For other immunosuppressive medications like anti-TNF-alpha antagonists, corticosteroids, there really is not enough data to make an educated decision about whether it’s important to time those type of biologics with COVID vaccine.
So for those medications, there's no recommendation on timing of the vaccine, but they should get the Covid vaccine as soon as possible.
It's important with the Covid vaccines to explain the risk and benefits to the patient and to understand what are the potential risks and side effects.
When the pandemic first started, there is a big interest in allergic reactions to COVID vaccine. And while that is a potential possibility, the risk for a COVID vaccine allergic reaction is actually really small for anaphylaxis. There is more of a risk of being struck by lightning than there is for having an anaphylactic reaction to a COVID vaccine. The most recent data for MRNA vaccines show allergic reactions are typically between one and five per million doses of COVID vaccine.

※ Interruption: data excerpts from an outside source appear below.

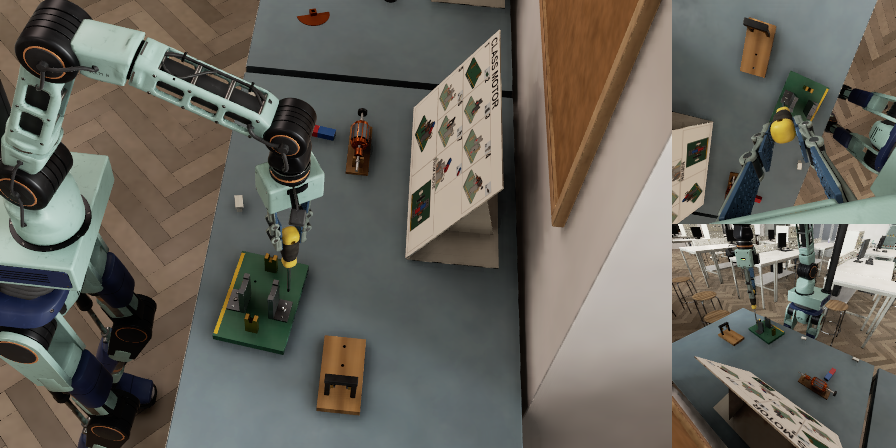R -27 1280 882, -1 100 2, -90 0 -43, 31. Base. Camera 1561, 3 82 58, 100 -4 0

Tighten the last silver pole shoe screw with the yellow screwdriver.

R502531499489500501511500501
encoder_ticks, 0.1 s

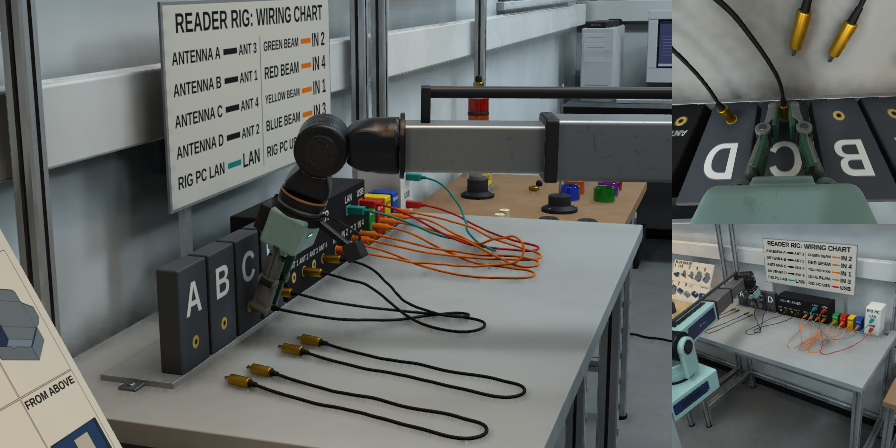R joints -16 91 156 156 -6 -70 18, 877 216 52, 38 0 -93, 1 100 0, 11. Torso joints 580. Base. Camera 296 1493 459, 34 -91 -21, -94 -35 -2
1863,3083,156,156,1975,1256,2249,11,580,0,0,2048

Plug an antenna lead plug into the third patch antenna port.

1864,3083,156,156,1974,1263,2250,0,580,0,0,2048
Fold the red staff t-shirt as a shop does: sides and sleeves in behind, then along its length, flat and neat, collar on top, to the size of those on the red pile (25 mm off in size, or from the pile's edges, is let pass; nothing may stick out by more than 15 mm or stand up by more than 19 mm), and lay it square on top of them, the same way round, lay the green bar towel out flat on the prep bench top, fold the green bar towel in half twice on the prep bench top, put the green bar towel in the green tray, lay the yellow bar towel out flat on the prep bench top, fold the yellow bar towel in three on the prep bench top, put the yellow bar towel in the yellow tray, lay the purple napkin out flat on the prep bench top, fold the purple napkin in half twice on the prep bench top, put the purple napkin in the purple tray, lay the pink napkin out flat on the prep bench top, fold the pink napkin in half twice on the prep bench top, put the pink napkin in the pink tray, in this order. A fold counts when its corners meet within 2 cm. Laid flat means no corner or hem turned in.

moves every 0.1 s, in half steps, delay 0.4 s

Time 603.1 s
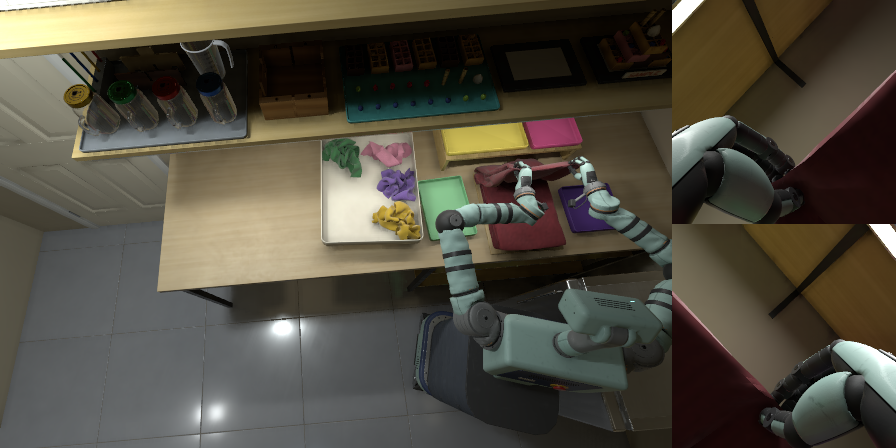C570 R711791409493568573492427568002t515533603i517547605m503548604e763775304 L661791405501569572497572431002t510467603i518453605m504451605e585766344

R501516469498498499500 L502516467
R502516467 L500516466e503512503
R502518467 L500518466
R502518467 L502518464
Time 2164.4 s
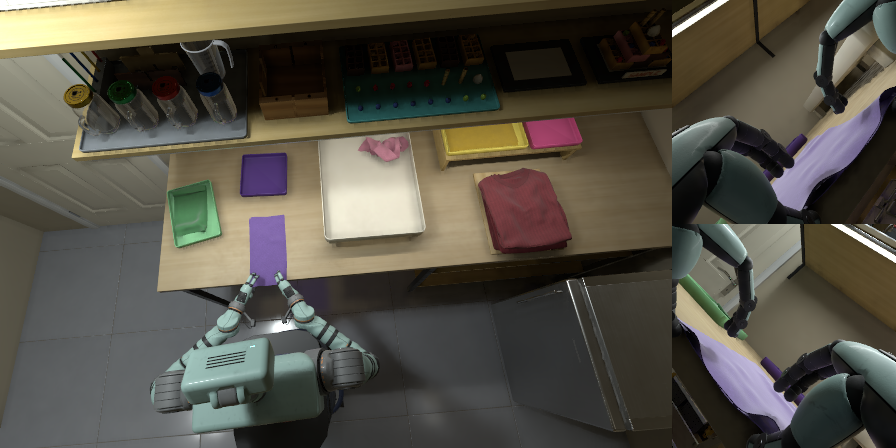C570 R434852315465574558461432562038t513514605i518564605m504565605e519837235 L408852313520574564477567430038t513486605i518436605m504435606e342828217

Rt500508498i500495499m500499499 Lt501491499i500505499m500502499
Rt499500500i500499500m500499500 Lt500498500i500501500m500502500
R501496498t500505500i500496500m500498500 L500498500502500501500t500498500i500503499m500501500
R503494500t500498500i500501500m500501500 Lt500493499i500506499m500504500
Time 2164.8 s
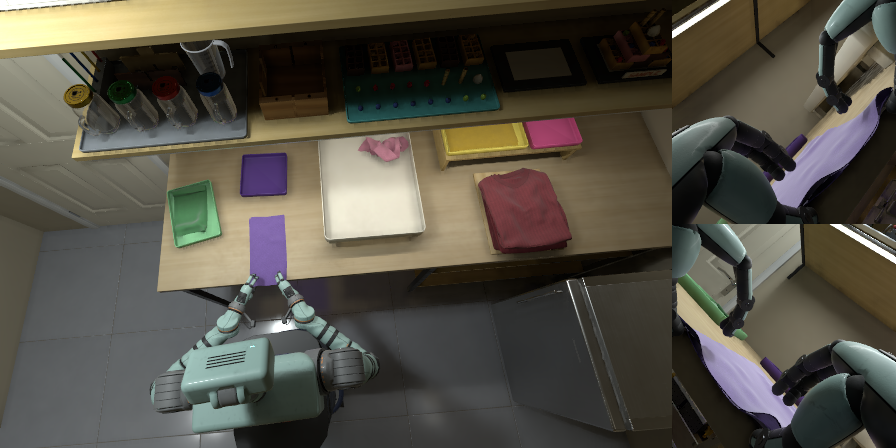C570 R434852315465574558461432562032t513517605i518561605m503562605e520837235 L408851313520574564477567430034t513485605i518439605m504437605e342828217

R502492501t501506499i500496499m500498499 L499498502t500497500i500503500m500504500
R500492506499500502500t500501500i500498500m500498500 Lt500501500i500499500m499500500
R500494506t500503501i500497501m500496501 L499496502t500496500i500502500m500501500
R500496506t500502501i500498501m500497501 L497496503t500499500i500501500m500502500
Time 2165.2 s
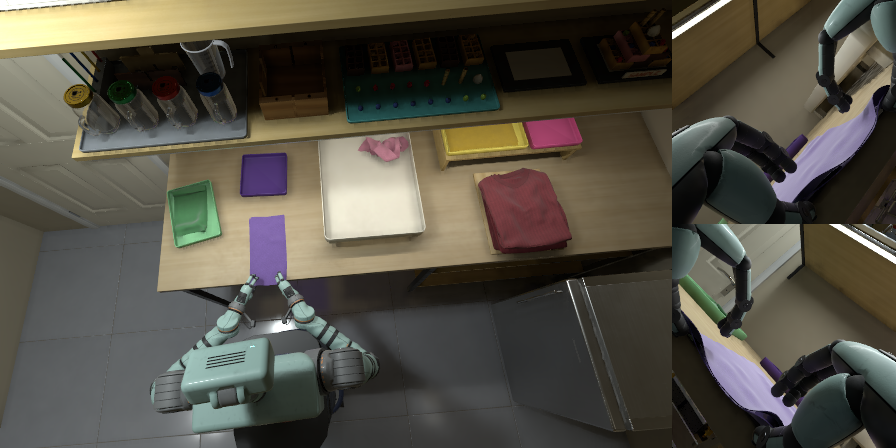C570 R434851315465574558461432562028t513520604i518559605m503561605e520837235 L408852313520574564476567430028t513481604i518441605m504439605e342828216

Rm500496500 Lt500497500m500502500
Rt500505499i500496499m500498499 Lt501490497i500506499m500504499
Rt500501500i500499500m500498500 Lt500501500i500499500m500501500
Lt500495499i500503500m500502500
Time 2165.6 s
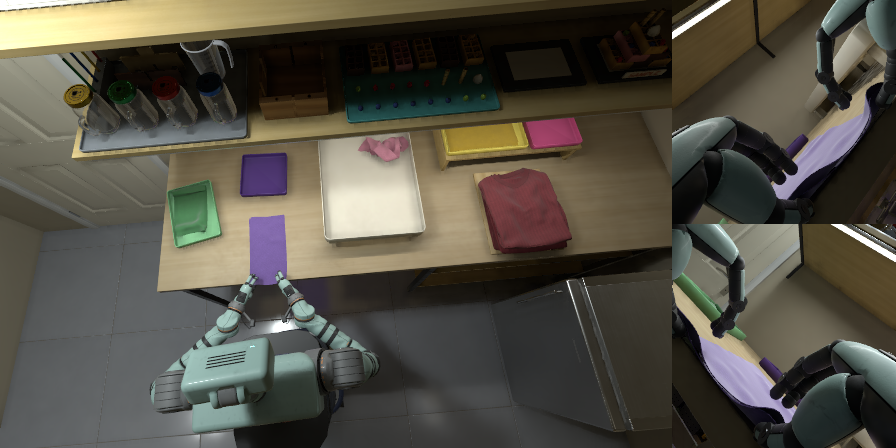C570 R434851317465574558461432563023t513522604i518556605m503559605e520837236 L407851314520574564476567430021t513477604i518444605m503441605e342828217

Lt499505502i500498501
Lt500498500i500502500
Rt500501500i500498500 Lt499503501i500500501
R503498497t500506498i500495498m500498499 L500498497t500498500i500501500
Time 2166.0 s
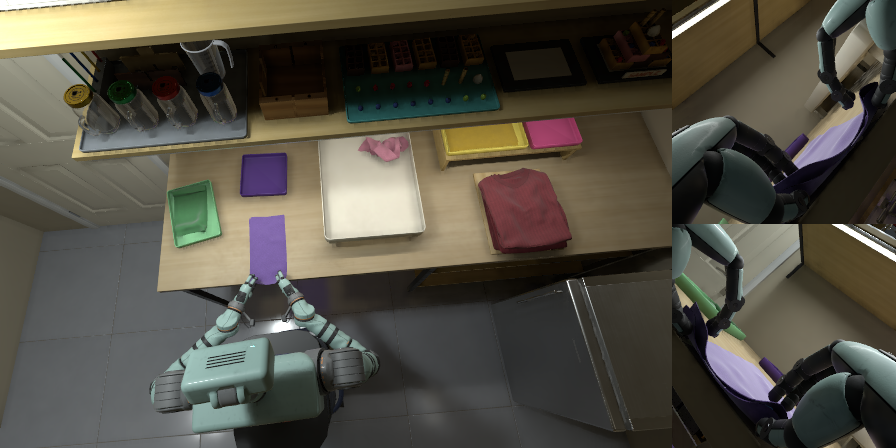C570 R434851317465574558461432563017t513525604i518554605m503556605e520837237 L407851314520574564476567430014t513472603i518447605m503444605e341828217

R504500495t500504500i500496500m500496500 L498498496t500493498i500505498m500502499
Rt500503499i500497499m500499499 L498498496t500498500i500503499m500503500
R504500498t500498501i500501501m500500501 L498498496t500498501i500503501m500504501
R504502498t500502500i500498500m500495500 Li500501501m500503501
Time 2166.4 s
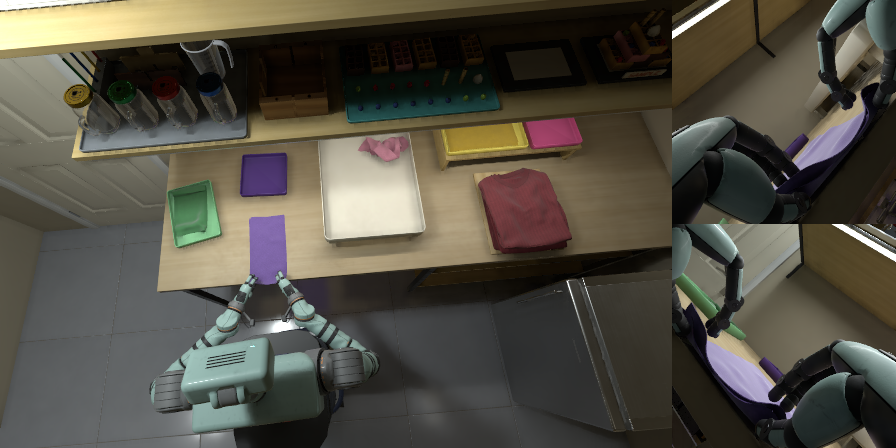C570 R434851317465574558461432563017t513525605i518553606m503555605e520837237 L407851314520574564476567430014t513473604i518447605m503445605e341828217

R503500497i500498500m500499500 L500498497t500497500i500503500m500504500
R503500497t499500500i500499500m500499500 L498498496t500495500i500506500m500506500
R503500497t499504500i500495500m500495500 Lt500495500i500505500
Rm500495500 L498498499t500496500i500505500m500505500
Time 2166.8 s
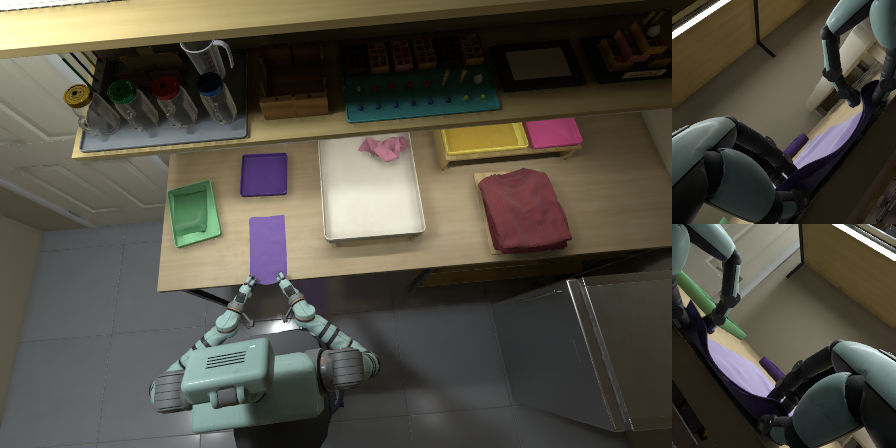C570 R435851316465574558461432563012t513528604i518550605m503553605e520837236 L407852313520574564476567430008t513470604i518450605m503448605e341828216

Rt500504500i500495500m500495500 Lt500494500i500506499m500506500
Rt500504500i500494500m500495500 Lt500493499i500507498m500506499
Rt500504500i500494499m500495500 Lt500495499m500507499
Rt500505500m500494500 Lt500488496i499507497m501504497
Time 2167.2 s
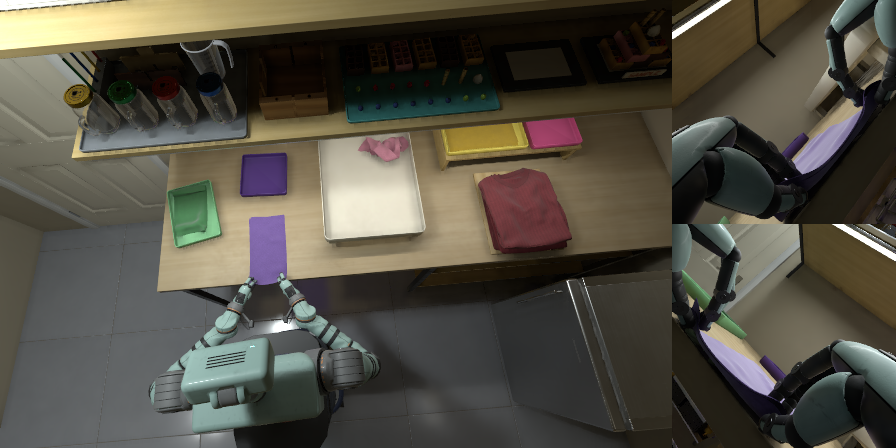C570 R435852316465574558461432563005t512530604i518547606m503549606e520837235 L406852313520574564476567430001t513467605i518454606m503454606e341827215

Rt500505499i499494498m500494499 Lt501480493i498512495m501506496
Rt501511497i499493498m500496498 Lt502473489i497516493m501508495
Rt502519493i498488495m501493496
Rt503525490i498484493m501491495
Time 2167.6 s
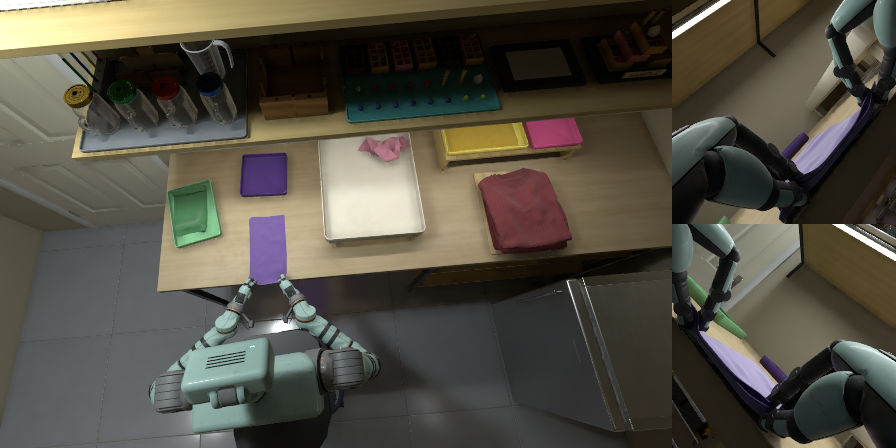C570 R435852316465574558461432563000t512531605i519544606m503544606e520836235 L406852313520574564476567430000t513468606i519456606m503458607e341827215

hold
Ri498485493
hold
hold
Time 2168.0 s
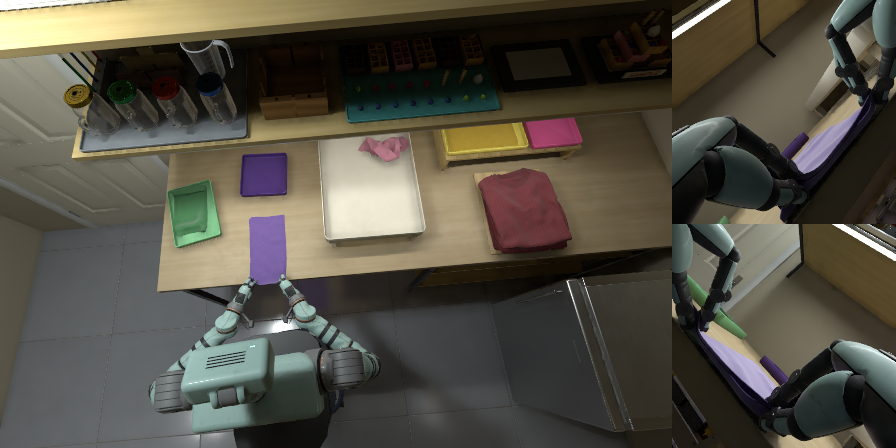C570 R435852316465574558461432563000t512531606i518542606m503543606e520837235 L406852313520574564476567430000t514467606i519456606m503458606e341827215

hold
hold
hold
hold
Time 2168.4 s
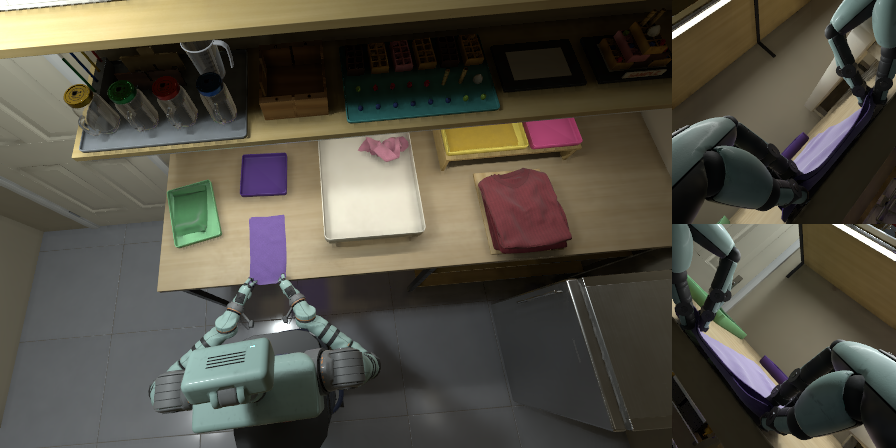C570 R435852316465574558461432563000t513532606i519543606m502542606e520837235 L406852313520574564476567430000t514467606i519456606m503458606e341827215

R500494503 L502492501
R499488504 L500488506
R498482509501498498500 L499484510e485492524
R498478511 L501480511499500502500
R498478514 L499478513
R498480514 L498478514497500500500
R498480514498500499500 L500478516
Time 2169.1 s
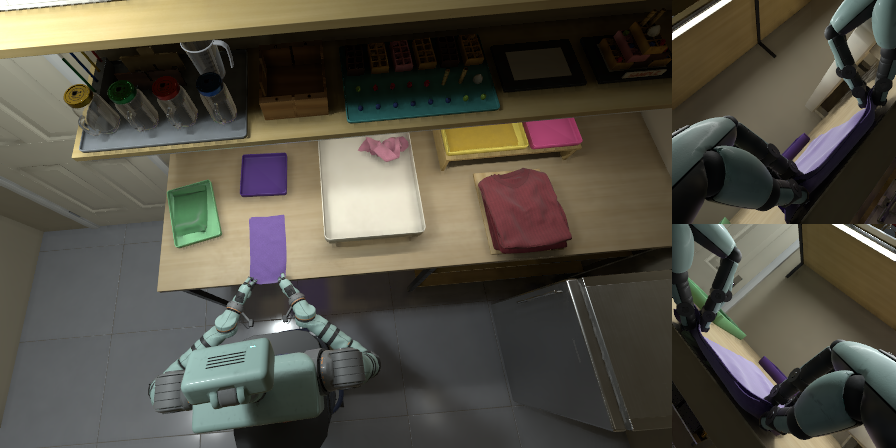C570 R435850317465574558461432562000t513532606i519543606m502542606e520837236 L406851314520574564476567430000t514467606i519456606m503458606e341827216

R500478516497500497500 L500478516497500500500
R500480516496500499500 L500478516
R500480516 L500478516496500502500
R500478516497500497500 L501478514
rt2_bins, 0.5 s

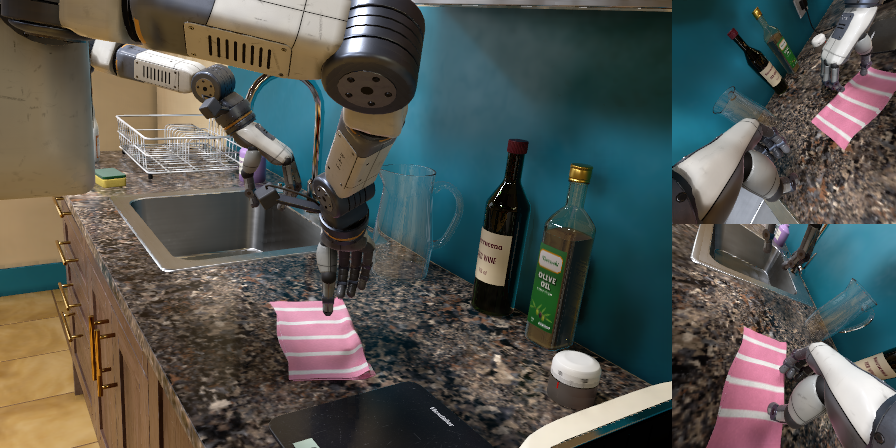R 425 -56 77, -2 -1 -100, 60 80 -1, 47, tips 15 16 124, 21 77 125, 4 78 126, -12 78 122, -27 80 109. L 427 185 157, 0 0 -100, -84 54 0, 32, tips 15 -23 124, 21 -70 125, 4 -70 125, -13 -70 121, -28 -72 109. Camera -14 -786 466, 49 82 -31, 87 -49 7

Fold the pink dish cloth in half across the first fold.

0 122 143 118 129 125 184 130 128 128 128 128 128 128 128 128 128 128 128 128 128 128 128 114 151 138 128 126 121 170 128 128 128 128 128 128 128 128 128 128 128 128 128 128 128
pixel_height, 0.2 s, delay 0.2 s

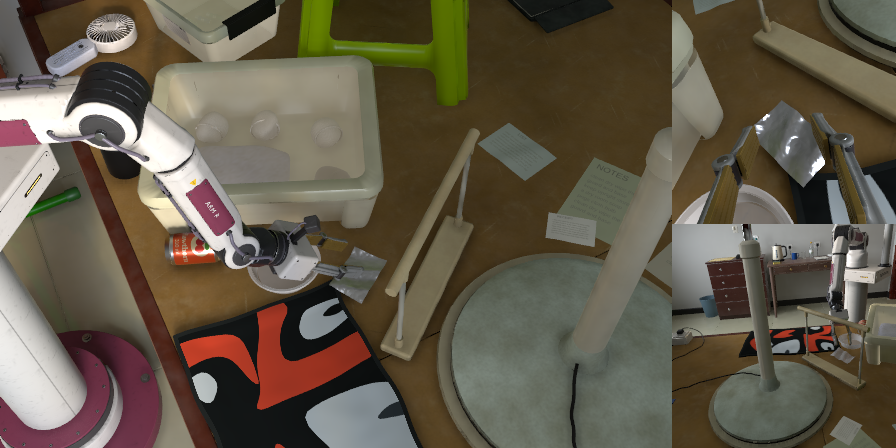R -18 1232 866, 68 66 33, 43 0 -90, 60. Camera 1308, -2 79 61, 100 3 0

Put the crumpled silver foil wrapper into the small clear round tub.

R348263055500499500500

The other thing to understand is having a discussion risk-benefit ratio. How I conduct that in my practice is to talk about the benefits that COVID vaccine provides, which is, it does a really good job of preventing COVID hospitalization, death, and severe disease.
The most common side effects that I discuss with my patient are typically local side effects. So that would mean at the injection side. There's there can be pain, redness, swelling. And then there's a small minority. Patients get systemic side effects, so these would be things like chills, fever, muscle, pains, headaches.
There are reports of very rare side effects with COVID vaccine, and I do bring these up because I like for the patients to know. And again, this is an open conversation, and many patients know about some side effects from research on their own. We know that COVID vaccine has been associated with myocarditis in a minority of patients. It's extremely rare. ... But the conversation also should include that in one study, looking at patients with myocarditis, the majority of patients had mild to moderate disease, and they recovered without any intervention. And were normal afterwards.
There's also an association between blood clots and the specific J&J vaccine. We know that vaccine is no longer recommended in the US. So I think that's something that patients may bring to a provider to say, what do you think about these type of issues? ...
One of the things that we're fortunate about in health care is that to this date, the number one trusted source for a patient with regards to vaccines is still the health care provider. That's important. It's not social media. It's not the FDA or the CDC or Dr. Fauci. It's actually their health care provider. So we, as health care providers, have an important role in understanding and explaining and really advocating.
... It's important to give our strong opinion for vaccination, and that that is something that patients can really latch on to, and really trust the source that it's coming from.